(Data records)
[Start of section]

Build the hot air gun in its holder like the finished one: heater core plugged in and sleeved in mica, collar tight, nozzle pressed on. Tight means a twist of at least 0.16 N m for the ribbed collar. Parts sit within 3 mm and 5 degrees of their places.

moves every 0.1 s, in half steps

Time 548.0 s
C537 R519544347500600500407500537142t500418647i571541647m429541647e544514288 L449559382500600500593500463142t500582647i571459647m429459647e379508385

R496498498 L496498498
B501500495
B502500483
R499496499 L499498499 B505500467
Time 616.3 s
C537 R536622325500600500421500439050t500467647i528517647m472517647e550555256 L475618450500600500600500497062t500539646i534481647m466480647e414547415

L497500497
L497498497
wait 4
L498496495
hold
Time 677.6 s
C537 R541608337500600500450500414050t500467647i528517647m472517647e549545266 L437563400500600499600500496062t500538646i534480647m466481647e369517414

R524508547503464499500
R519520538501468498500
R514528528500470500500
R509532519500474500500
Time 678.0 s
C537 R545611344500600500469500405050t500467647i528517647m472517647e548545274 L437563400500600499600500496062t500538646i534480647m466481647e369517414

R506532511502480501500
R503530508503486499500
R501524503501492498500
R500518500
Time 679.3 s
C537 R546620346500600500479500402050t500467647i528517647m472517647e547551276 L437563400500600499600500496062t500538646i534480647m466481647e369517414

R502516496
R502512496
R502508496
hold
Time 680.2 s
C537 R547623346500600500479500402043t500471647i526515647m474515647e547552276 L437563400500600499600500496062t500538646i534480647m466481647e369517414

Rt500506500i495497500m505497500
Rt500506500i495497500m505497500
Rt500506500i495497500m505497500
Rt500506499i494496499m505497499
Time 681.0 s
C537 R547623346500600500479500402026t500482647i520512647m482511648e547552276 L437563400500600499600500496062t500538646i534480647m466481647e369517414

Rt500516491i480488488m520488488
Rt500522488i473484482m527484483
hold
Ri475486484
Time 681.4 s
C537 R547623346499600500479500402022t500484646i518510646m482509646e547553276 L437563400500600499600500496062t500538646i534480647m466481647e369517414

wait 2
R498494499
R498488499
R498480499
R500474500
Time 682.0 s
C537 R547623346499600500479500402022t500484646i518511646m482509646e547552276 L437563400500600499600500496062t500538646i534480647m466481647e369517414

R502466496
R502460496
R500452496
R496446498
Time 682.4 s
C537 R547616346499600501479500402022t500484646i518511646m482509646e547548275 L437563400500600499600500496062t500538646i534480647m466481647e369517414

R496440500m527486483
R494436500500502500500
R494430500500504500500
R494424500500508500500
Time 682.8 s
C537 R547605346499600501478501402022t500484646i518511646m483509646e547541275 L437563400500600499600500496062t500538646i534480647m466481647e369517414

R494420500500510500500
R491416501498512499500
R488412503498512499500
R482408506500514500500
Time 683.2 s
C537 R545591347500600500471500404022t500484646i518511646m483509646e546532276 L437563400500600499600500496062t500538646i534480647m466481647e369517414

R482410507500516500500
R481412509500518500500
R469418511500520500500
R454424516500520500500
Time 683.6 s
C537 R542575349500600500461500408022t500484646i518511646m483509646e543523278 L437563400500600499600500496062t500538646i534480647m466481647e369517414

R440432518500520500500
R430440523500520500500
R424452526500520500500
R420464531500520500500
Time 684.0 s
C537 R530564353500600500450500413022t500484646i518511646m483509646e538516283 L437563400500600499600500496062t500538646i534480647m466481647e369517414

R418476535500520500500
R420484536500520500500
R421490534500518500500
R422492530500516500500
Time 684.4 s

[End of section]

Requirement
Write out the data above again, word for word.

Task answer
Build the hot air gun in its holder like the finished one: heater core plugged in and sleeved in mica, collar tight, nozzle pressed on. Tight means a twist of at least 0.16 N m for the ribbed collar. Parts sit within 3 mm and 5 degrees of their places.

moves every 0.1 s, in half steps

Time 548.0 s
C537 R519544347500600500407500537142t500418647i571541647m429541647e544514288 L449559382500600500593500463142t500582647i571459647m429459647e379508385

R496498498 L496498498
B501500495
B502500483
R499496499 L499498499 B505500467
Time 616.3 s
C537 R536622325500600500421500439050t500467647i528517647m472517647e550555256 L475618450500600500600500497062t500539646i534481647m466480647e414547415

L497500497
L497498497
wait 4
L498496495
hold
Time 677.6 s
C537 R541608337500600500450500414050t500467647i528517647m472517647e549545266 L437563400500600499600500496062t500538646i534480647m466481647e369517414

R524508547503464499500
R519520538501468498500
R514528528500470500500
R509532519500474500500
Time 678.0 s
C537 R545611344500600500469500405050t500467647i528517647m472517647e548545274 L437563400500600499600500496062t500538646i534480647m466481647e369517414

R506532511502480501500
R503530508503486499500
R501524503501492498500
R500518500
Time 679.3 s
C537 R546620346500600500479500402050t500467647i528517647m472517647e547551276 L437563400500600499600500496062t500538646i534480647m466481647e369517414

R502516496
R502512496
R502508496
hold
Time 680.2 s
C537 R547623346500600500479500402043t500471647i526515647m474515647e547552276 L437563400500600499600500496062t500538646i534480647m466481647e369517414

Rt500506500i495497500m505497500
Rt500506500i495497500m505497500
Rt500506500i495497500m505497500
Rt500506499i494496499m505497499
Time 681.0 s
C537 R547623346500600500479500402026t500482647i520512647m482511648e547552276 L437563400500600499600500496062t500538646i534480647m466481647e369517414

Rt500516491i480488488m520488488
Rt500522488i473484482m527484483
hold
Ri475486484
Time 681.4 s
C537 R547623346499600500479500402022t500484646i518510646m482509646e547553276 L437563400500600499600500496062t500538646i534480647m466481647e369517414

wait 2
R498494499
R498488499
R498480499
R500474500
Time 682.0 s
C537 R547623346499600500479500402022t500484646i518511646m482509646e547552276 L437563400500600499600500496062t500538646i534480647m466481647e369517414

R502466496
R502460496
R500452496
R496446498
Time 682.4 s
C537 R547616346499600501479500402022t500484646i518511646m482509646e547548275 L437563400500600499600500496062t500538646i534480647m466481647e369517414

R496440500m527486483
R494436500500502500500
R494430500500504500500
R494424500500508500500
Time 682.8 s
C537 R547605346499600501478501402022t500484646i518511646m483509646e547541275 L437563400500600499600500496062t500538646i534480647m466481647e369517414

R494420500500510500500
R491416501498512499500
R488412503498512499500
R482408506500514500500
Time 683.2 s
C537 R545591347500600500471500404022t500484646i518511646m483509646e546532276 L437563400500600499600500496062t500538646i534480647m466481647e369517414

R482410507500516500500
R481412509500518500500
R469418511500520500500
R454424516500520500500
Time 683.6 s
C537 R542575349500600500461500408022t500484646i518511646m483509646e543523278 L437563400500600499600500496062t500538646i534480647m466481647e369517414

R440432518500520500500
R430440523500520500500
R424452526500520500500
R420464531500520500500
Time 684.0 s
C537 R530564353500600500450500413022t500484646i518511646m483509646e538516283 L437563400500600499600500496062t500538646i534480647m466481647e369517414

R418476535500520500500
R420484536500520500500
R421490534500518500500
R422492530500516500500
Time 684.4 s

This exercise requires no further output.